As minimally invasive cardiac surgery continues to increase in popularity, monitoring practice guidelines will be developed. Several monitoring combinations could allow diagnosis of potential problems. The use of a right radial arterial cannula should facilitate detection of innominate artery obstruction. This may not always be the case, however, as a reduction in overall CPB flow may also cause a reduction in right radial artery mean arterial pressure (MAP), despite otherwise unobstructed flow. Bilateral radial artery cannulation may have a theoretical benefit in this situation as a difference in blood pressure between the two may indicate partial obstruction of the innominate artery. However, there are other reasons for blood pressure discrepancies between the two sites, particularly in patients with atherosclerosis. A baseline difference would make any changes more difficult to interpret. TCD monitoring, identifying a sudden asymmetrical velocity profile, proved useful in this case. However, bilateral TCD may not available in all centers, is expensive, and is operator-dependent with a significant failure rate in obtaining a good quality TCD signal in all patients. As an alternative to bilateral TCD, unilateral right MCA TCD or Doppler ultrasonography of the carotid arteries (unilateral right or bilateral) could also be performed.

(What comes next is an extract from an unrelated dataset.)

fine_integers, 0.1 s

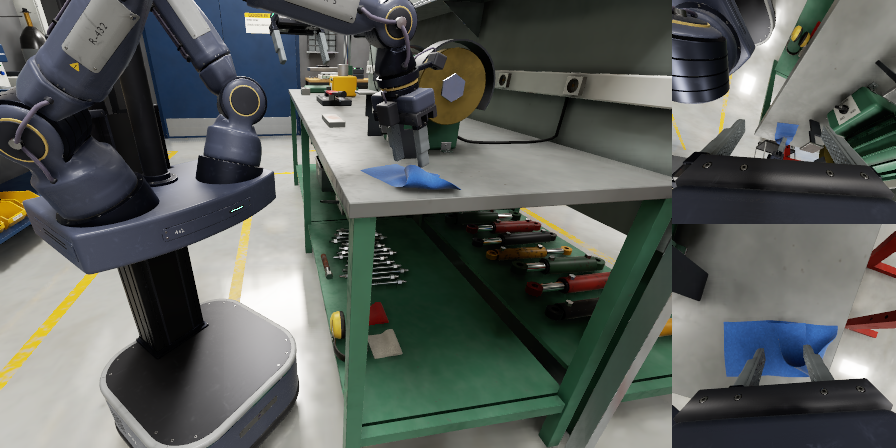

Aortic balloon placement can be confirmed with intermittent TEE or fluoroscopy. The combined use of fluoroscopy, TEE, TCD/carotid Doppler, and right (or bilateral) radial arterial cannula may allow early detection of malposition or migration with possible prevention of cerebral ischemia. Electroencephalography (EEG) might also be used to identify arterial obstruction with the onset of an cerebral ischemic EEG changes. However, availability and the need for qualified interpretation limit its usefulness. Although several monitoring modalities can be used, alone or in combination, firm recommendations on the best strategies must await prospective evaluations.